Side Effects in Programming:
A side effect free operation is one which when invoked, should not result in the "hidden" and "unexpected" change of some other state. Maybe a better definition can be obtained from Wiki Pedia. From a broad case, calling a method add(int a, int b), should not blow up my system ;-) or take money out of someone's bank account and credit it to mine :-)))

Idempotency:

An operation is said to be idempotent, when multiple invocation of the same operation by the same or different consumers, results in the leaving the operation in the same state always. When working with Resources, quoting the Web Services book, "An operation on a resource is idempotent, if making one request is the same as making a series of identical requests. The second and subsequent requests leave the resource state in exactly the same state as the first request."
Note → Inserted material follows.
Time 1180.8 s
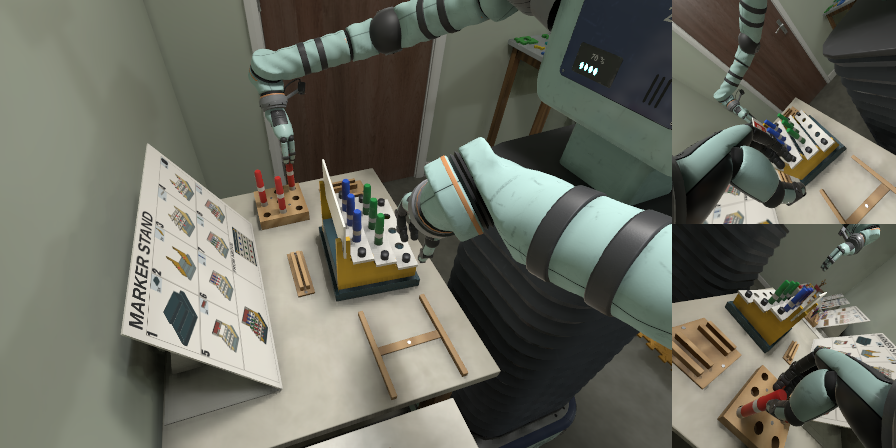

Http Methods that I am unclear about:

1. GET:

GET method is used to retrieve whatever information is available at a particular Request URI. The W3C documentation states "If the Request-URI refers to a data-producing process, it is the produced data which shall be returned as the entity in the response and not the source text of the process, unless that text happens to be the output of the process. "

A GET request is issued to obtain information. It is not meant to change the any state on the server. "No Change" seems to be the buzz word. Safety is of the utmost importance. If one executes, "/orders/order/23", 0 or more times, it should be the same every time. Executing the request, should not result in the consumer concerned regarding the state of the resource. Now, "same" does not mean that the result obtained is the "same" across all the calls over time. For example, it is possible that during the 1st request made, the order with number 23 was non-existent, when the 2nd request was made, the order was returned (maybe a PUT occured that created the resource), when the third request was made the same order was returned but had different content (maybe due to a PUT that changed the resource).

What is the "idem potency" part here? Are we leaving the resource in the same state across multiple requests?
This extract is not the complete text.